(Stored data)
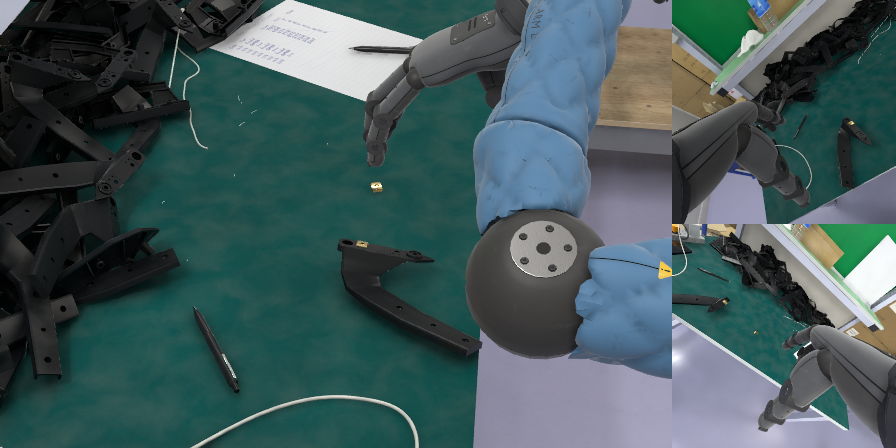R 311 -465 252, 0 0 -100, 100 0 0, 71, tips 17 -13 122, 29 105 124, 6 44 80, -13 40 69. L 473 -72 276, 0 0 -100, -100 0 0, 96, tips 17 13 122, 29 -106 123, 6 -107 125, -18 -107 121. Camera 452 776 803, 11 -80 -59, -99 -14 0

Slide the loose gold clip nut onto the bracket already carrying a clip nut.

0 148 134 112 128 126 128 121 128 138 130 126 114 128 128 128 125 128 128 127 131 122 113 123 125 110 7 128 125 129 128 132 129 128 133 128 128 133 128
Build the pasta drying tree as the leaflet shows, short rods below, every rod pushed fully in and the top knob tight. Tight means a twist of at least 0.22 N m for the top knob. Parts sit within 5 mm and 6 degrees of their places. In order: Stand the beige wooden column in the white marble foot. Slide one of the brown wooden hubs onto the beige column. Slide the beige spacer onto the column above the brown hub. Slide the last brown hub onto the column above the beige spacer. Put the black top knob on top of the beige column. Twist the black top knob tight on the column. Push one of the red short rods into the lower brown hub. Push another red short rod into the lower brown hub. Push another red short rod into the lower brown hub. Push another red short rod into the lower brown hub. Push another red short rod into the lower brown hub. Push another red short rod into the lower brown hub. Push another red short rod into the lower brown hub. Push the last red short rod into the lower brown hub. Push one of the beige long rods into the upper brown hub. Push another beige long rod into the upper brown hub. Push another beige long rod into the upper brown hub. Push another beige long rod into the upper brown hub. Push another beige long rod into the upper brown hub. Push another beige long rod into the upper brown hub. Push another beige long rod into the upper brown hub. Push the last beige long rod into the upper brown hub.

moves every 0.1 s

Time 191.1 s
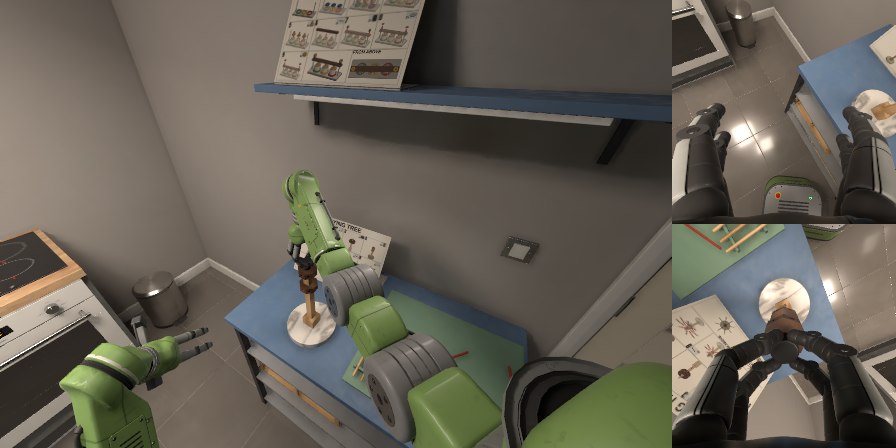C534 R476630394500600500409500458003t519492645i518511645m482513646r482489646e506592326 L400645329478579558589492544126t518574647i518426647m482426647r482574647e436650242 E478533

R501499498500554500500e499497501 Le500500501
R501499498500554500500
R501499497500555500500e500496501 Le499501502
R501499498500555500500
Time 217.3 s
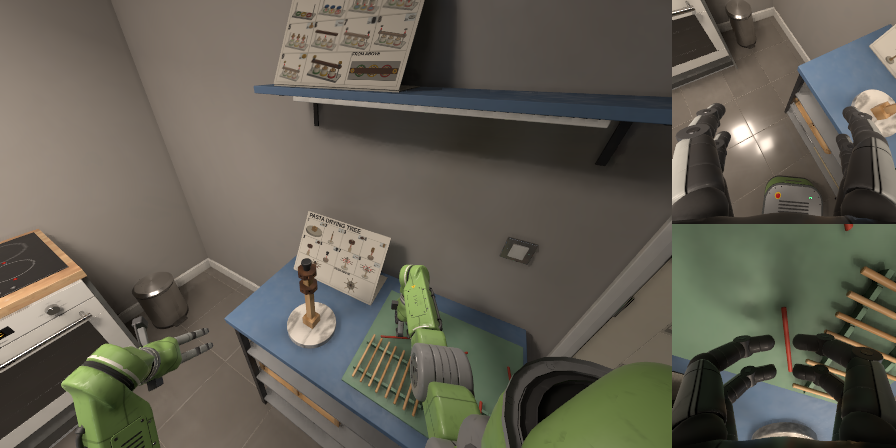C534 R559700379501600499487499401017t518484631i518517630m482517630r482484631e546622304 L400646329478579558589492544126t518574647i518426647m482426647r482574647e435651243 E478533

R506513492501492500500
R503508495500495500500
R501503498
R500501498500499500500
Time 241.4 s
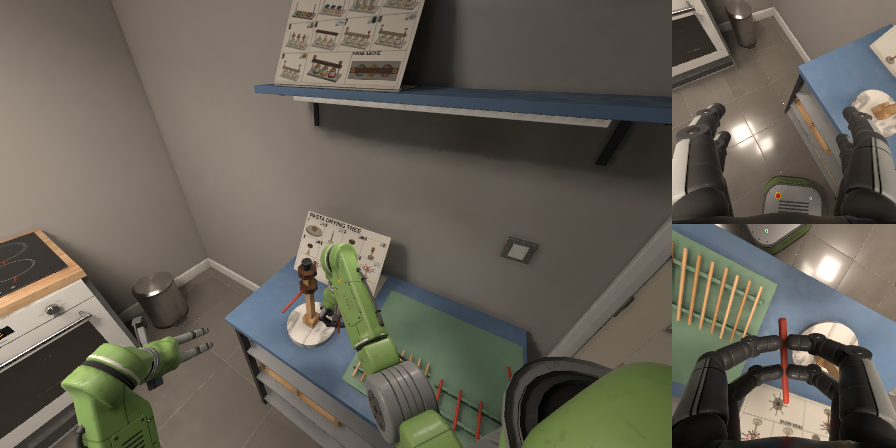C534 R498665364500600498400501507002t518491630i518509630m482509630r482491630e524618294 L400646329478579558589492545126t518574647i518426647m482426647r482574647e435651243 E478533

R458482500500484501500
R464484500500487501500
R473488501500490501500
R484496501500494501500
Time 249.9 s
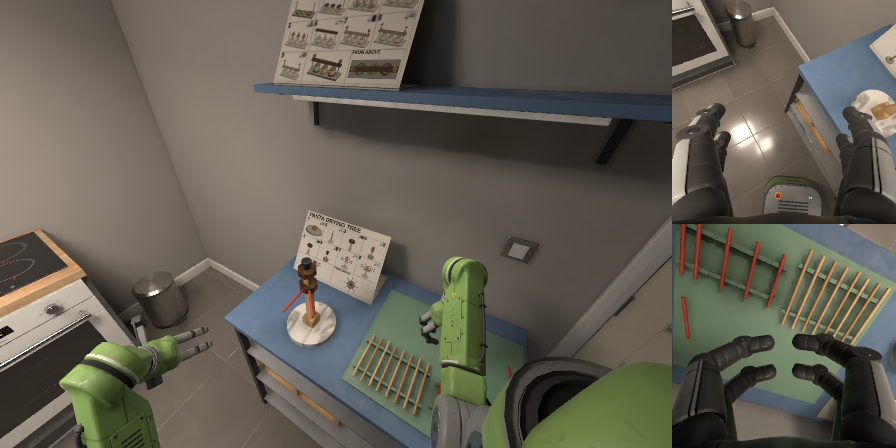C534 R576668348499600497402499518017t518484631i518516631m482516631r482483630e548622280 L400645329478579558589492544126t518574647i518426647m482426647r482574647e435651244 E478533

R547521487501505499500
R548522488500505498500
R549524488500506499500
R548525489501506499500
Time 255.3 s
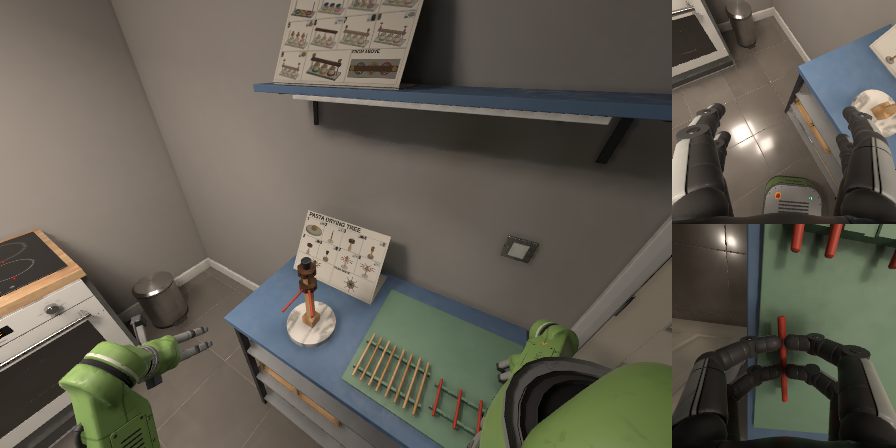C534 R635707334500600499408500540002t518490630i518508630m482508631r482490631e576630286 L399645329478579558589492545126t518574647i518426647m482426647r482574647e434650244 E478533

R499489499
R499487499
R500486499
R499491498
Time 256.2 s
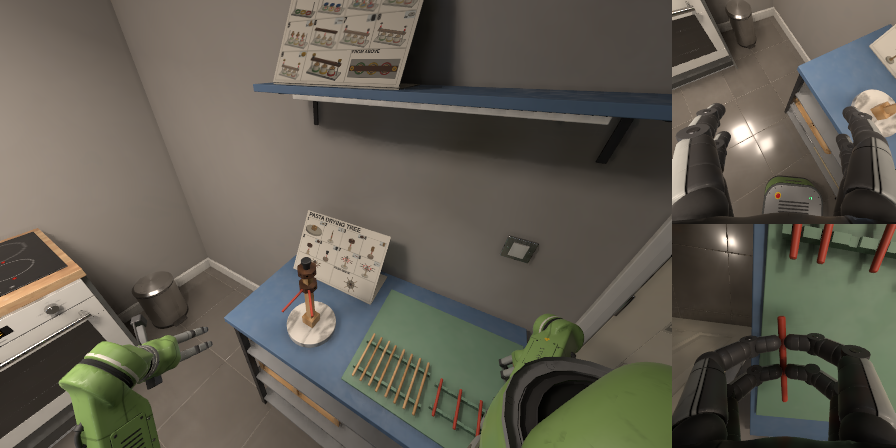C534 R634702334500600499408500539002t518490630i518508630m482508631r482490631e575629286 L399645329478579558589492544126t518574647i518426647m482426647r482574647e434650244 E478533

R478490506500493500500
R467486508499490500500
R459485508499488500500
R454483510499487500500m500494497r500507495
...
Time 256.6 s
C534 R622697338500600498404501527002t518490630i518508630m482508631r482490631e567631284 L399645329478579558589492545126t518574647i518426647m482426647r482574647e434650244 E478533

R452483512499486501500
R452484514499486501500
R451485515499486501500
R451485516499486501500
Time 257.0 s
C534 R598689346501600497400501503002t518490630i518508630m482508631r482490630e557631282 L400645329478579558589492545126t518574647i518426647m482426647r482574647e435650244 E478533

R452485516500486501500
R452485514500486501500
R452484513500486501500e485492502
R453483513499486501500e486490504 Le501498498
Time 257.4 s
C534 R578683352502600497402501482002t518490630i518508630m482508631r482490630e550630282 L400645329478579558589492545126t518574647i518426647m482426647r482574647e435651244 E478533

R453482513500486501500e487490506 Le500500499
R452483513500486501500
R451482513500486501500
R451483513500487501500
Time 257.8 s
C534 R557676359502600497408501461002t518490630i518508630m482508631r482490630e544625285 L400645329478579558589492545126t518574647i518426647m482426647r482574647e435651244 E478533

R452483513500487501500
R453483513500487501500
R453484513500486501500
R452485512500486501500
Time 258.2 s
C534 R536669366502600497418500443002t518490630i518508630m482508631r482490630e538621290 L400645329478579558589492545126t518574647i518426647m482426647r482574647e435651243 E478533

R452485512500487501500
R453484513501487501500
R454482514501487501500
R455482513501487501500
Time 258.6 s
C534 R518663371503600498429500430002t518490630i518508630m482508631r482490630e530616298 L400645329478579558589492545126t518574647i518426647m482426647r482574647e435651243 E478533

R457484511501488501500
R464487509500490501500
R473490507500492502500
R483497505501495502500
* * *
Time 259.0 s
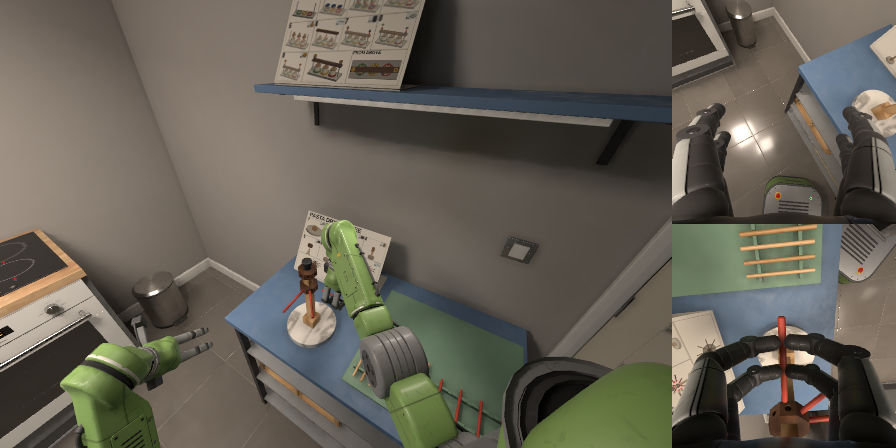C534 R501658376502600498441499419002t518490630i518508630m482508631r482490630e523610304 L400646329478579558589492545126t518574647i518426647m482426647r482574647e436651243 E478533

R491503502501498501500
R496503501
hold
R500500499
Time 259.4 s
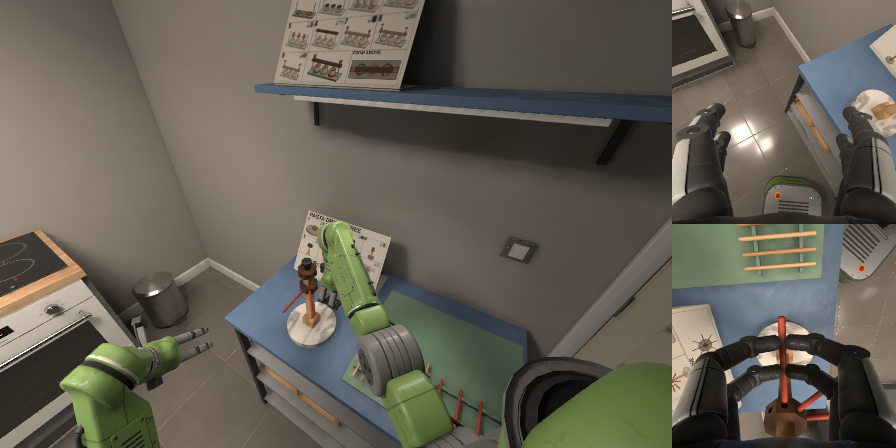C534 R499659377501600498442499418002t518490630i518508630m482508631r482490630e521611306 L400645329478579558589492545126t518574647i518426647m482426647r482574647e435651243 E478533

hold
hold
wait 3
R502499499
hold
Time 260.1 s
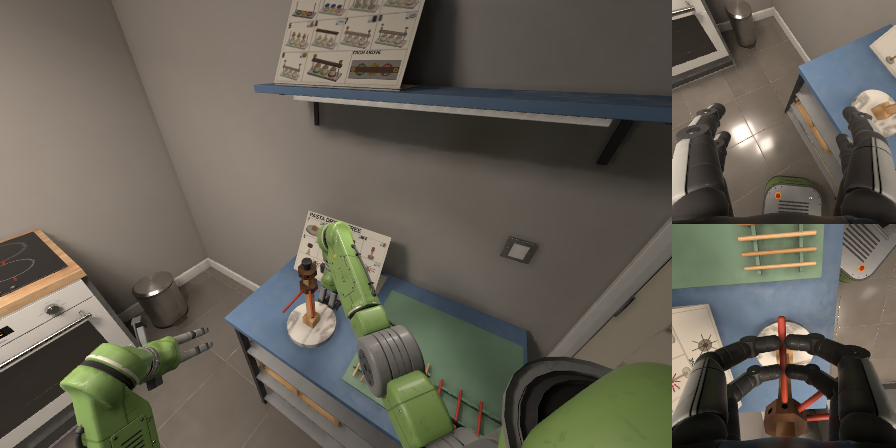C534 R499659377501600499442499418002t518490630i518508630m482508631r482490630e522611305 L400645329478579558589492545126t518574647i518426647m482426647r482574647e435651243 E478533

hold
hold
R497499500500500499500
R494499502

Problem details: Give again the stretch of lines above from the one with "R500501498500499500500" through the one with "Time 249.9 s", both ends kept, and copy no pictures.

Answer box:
R500501498500499500500
Time 241.4 s
C534 R498665364500600498400501507002t518491630i518509630m482509630r482491630e524618294 L400646329478579558589492545126t518574647i518426647m482426647r482574647e435651243 E478533

R458482500500484501500
R464484500500487501500
R473488501500490501500
R484496501500494501500
Time 249.9 s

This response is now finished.